Eating to Ease PMS and Cramps: Adventures with Periods, Pt. 1
*DISCLAIMER* I am not a doctor of any sort. These acts of self-care should be safe for most people, but of course please use your own good judgement and seek out help from medical professionals as needed. As always, listen to your body!
One of my greatest accomplishments is something I can't put on my resume, or bring up at a nice dinner, or talk about with most people. But I am going to tell you, because holy cow. I am so proud of this.
I fixed my period.
If you don't get why this is a big deal or are uncomfortable thinking about periods, this post is not for you. That's okay. Really. Just move along. However, if you struggle with your period, I am about to HOOK YOU UP.
There are concrete actions you can take to lighten PMS, ease cramps, and make your period more regular, shorter, and all around less awful. For real. (Why does no one ever tell us this??) I am going to share every period trick I have found with you. Let's start with...
Change diet to boost mood and ease cramps
What was your hypothesis?
I was motivated to change my diet by chronic low energy and crabbiness that became a horrendous mood during PMS. I also struggled with insane, debilitating cramps.
What did your experiment entail?
My acupuncturist recommended less sugar and more protein and fat to help stabilize my blood sugar. She also thought that eliminating gluten would help with my adrenal fatigue/lagging thyroid.
I was also Googling for natural solutions to PMS and PMDD. I saw an article recommending spinach, yogurt, oranges...I first thought, "Ugh, how am I going to make myself eat all that healthy stuff when all I want is pizza?" And then I thought, "Oh, that sounds like the ingredients of a smoothie!"
So, to sum up a couple years worth of experimenting, I basically moved from a carb-heavy diet to a gluten-free diet with a LOT of smoothies and more protein and veggies on a daily basis.
What was it like?
It was actually somewhat easy to give up gluten. The less gluten I ate, the better I felt. I was confused because I felt sleeker, yet I didn't weigh any less when I checked. I finally figured out that I had always been bloated! Soon, eating gluten felt more like a punishment than a treat, and it was easy to say no.
Increasing protein and vegetables was more challenging. Sometimes I felt like I was force-feeding myself. Eventually, all the green smoothies I had changed my palate, and I started liking veggies more!
What were your results?
The biggest things I have learned are:
1) Food makes an immediate difference in how I feel. Eating healthy is not just to prevent a heart attack in my 50's, but to keep my system functioning right now. PMS and periods are both more mellow when my body has what it needs.

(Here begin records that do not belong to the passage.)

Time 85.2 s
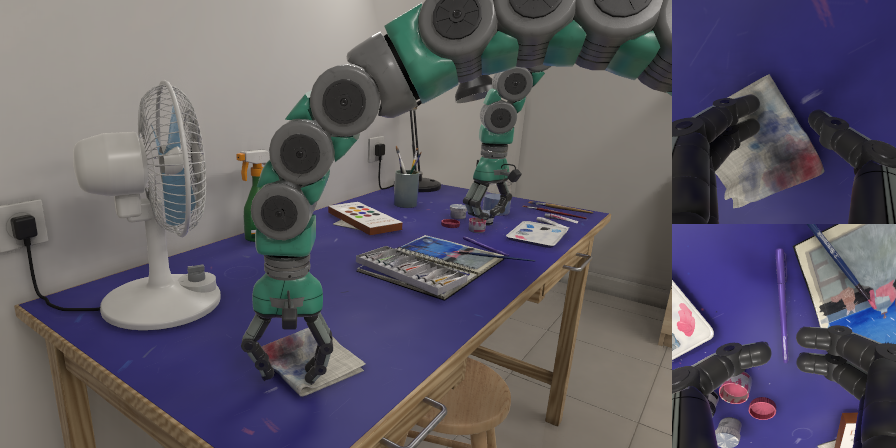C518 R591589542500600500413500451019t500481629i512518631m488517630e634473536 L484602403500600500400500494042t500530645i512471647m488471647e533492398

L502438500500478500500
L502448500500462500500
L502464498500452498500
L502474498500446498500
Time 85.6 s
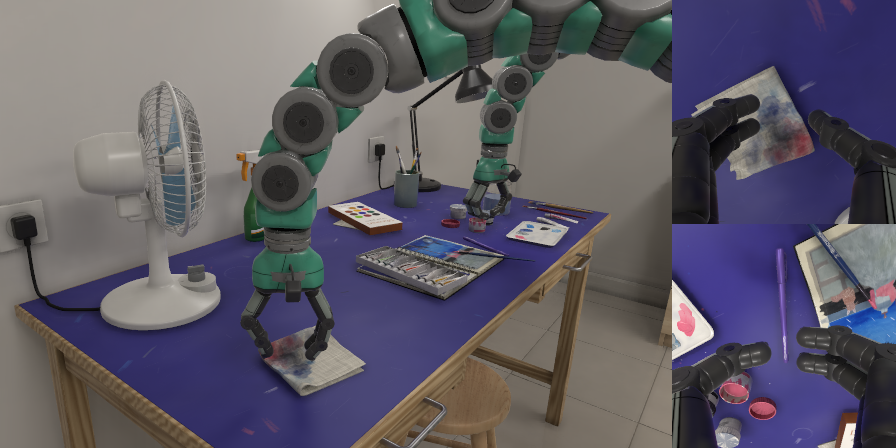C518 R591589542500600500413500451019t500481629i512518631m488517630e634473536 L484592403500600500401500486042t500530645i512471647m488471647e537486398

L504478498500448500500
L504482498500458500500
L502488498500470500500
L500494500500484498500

2) Sugar crashes are REAL. Fiber, protein and fat are super important for me to have sustained energy and positive attitude, especially when facing PMS. Also, eating breakfast and eating regularly is key!
3) Prioritize good pooping. (Aka: Eat fiber.) The combo of constipation and cramps is pure torture. If I have been eating my veggies and pooping well, my belly has room for all the period processing that needs to happen instead of getting into a death lock. Also, gluten totally messes with my digestion, so that is OUT.

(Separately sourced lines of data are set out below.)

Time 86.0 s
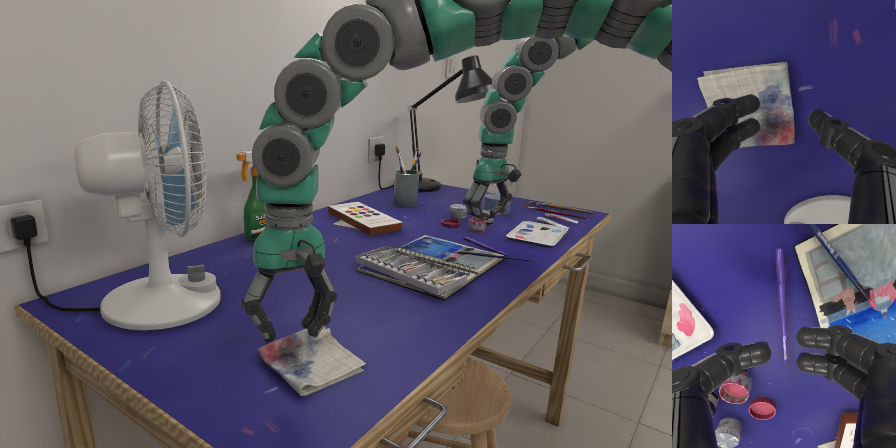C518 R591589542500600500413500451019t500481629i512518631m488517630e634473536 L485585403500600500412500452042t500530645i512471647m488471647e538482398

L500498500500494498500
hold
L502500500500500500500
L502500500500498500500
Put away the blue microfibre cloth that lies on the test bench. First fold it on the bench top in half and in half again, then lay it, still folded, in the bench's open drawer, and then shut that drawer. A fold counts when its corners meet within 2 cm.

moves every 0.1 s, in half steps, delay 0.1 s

Give your body a fighting chance!
I had to learn how the food I chose directly impacted my body and how much agency I really do have in my own health and how I feel each day.
The message here is not to go gluten-free or eat just like me, but to experiment with your diet and notice how your body responds. I was stuck because my eating habits were based on happenstance, not on my actual physical needs.
Listen to your body, get help from a good dietician/doctor/accupuncturist, and keep experimenting until you find what works for you. We'd love to hear how it goes!